The second kind of evidence is that the largest Wall Street banks seem to enjoy a "too big to fail" subsidy. In particular, they face lower borrowing costs than their rivals because of the implicit government guarantee on their debts. According to a report by the Independent Community Bankers of America, of 15 studies that investigated the existence of the "too big to fail" subsidy, 14 found evidence that it existed, whereas only 1 did not, and that study was carried out by JP Morgan Chase. More recently, a study by Goldman Sachs found that the "too big to fail" subsidy has generally been small in magnitude, was largest during the financial crisis, but has since become negative. However, as the Bloomberg article reports, the economist Simon Johnson "said that Goldman Sachs' report proves the value of the too-big-to-fail subsidy because it shows the biggest banks enjoyed a large advantage during the financial crisis".
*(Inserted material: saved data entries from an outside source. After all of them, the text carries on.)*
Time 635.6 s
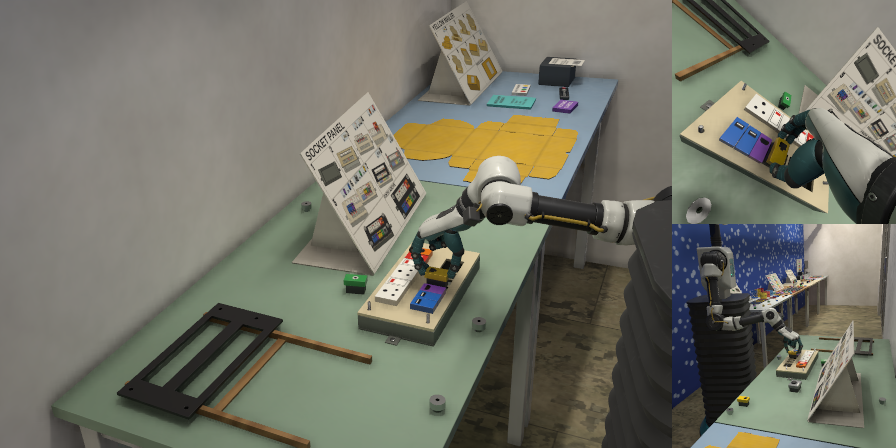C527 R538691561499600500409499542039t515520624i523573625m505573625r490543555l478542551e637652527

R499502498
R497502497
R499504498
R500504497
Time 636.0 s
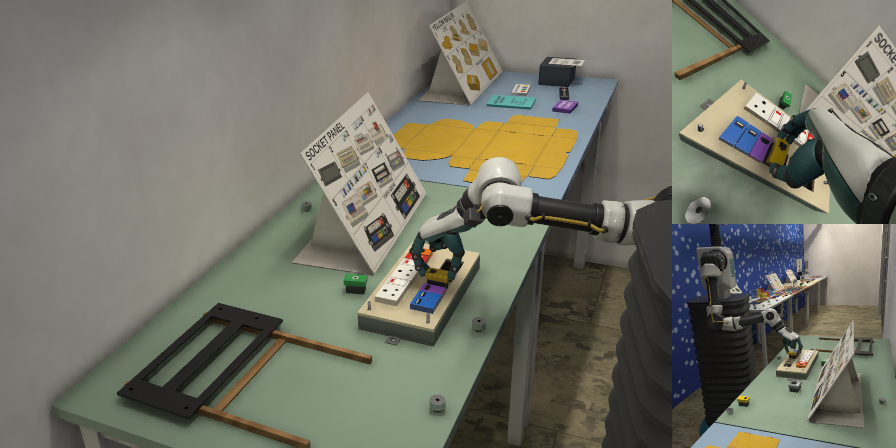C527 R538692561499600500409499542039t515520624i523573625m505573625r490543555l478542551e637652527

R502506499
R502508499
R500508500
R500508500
The third kind of evidence is simply the long list of bailouts that preceded those of 2008. Franklin National Bank was bailed out in 1974; Continental Illinois was bailed out in 1984; a large number of financial institutions were bailed out in 1989 following the S&L crisis; and several Wall Street banks were indirectly bailed out in 1994 when the Mexican government was loaned $50 billion to pay off its creditors after the peso crisis. In addition, LTCM's bailout in 1998 was organised by the New York Fed and was helped-along by easy monetary policy on the part of the Federal Reserve (though it was not taxpayer funded). Finally, a number of large non-financial institutions have been bailed out by the US government over the years. These include: the Penn Central Railroad in 1970, Lockheed in 1971, New York City in 1975, Chrysler in 1980, and the airline industry in 2001.